Escape From Trigonometric Maze

Calculus Level 3

You are in room $1$ in the upper left corner of a maze of rooms. The goal is to escape this maze and exit through room $25$ at the bottom right, but you can only move either right or down, passing through a total of $9$ rooms.

You need to deliberately find a path to get out exactly the same way you were when you started in room $1,$ because each room alters you, sometimes even making you imaginary.

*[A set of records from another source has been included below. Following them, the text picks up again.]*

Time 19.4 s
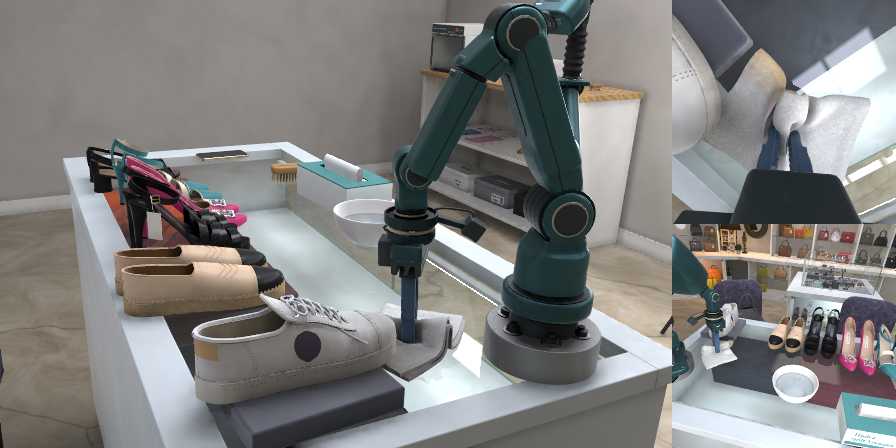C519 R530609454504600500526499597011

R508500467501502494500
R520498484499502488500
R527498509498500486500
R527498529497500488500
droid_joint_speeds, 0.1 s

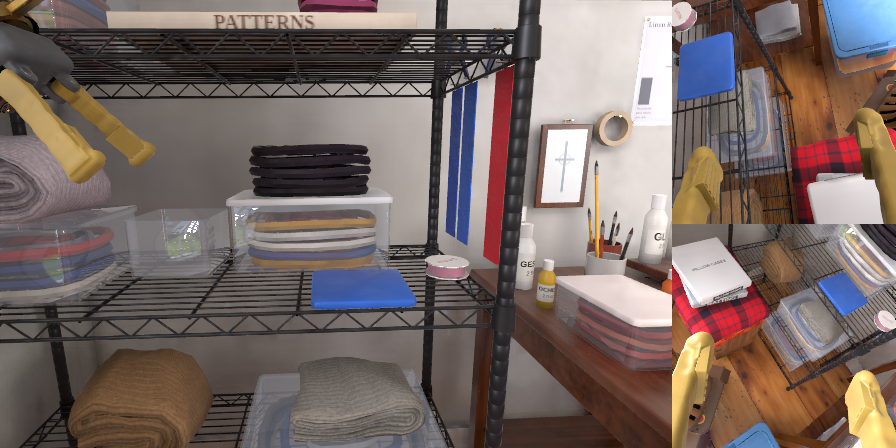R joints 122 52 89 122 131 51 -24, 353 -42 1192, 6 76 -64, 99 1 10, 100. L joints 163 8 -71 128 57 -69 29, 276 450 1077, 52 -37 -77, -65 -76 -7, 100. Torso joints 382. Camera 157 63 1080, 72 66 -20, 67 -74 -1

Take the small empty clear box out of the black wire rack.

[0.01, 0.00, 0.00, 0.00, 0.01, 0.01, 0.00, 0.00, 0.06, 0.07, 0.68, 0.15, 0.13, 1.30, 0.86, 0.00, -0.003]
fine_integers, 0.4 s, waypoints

What path will let you do that?

Enter your answer as the total of the room numbers you must pass through in order to do that, a sum of $9$ numbers starting with $1$ and ending with $25$ .

For example, if you go through rooms $1,2,3,4,5,10,15,20,25$ , the total is $85$ . However, you will experience the succession of functions
$\text{Tan}(\text{Sin}(\text{ArcSech}(\text{ArcCsc}(\text{Coth}(\text{ArcCosh}(\text{Sec}(\text{ArcCsch}(x)))))))))$ so that if you started with for example a real value of $0.5,$ you would end up being a totally imaginary number $0.714i$ when you leave the maze, which does not fulfill the requirement.

Note:

$\large x$ cannot start with $i, -i$ , or $0$ for this problem, but can be any other value, real or complex.
See Gudermannian Function .

The answer is 117.

7 solutions

Michael Mendrin
Jul 23, 2018

The path is the nested function

$Tan(ArcCot(Csch(ArcSinh(Cot(ArcSin(Tanh(ArcCsch(x))))))))=x$

so the following rooms are passed through

$1, 2, 7, 12, 13, 14, 19, 24, 25$

which totals $117$

Let $gd(x)$ be the Gudermannian Function . Then we have the following identities

1) $Sin(gd(x))=Tanh(x)$
2) $Cot(gd(x))=Csch(x)$
3) $Tan(gd(x))=Sinh(x)$

From 1) and 2) we have

$gd(x)=ArcSin(Tanh(x))$
$Cot(gd(ArcCsch(x))=x$
$Cot(ArcSin(Tanh(ArcCsch(x)))=x$

From 3) and 2) we have

$Tan(gd(ArcSinh(x))=x$
$gd(x)=ArcCot(Csch(x))$
$Tan(ArcCot(Csch(ArcSinh(x))))=x$

Combining the two, we have

$Tan(ArcCot(Csch(ArcSinh(Cot(ArcSin(Tanh(ArcCsch(x)))))))=x$

so if one starts out, for example, as $x=0.5$ , one would go through the following values

$0.5, 1.44364, 0.894427, 1.10715, 0.5, 0.481212, 2., 0.463648, 0.5$

and escaping as $0.5$ . The only values $x$ cannot start with is $i, -i$ , or $0$ as that would leave you indeterminate.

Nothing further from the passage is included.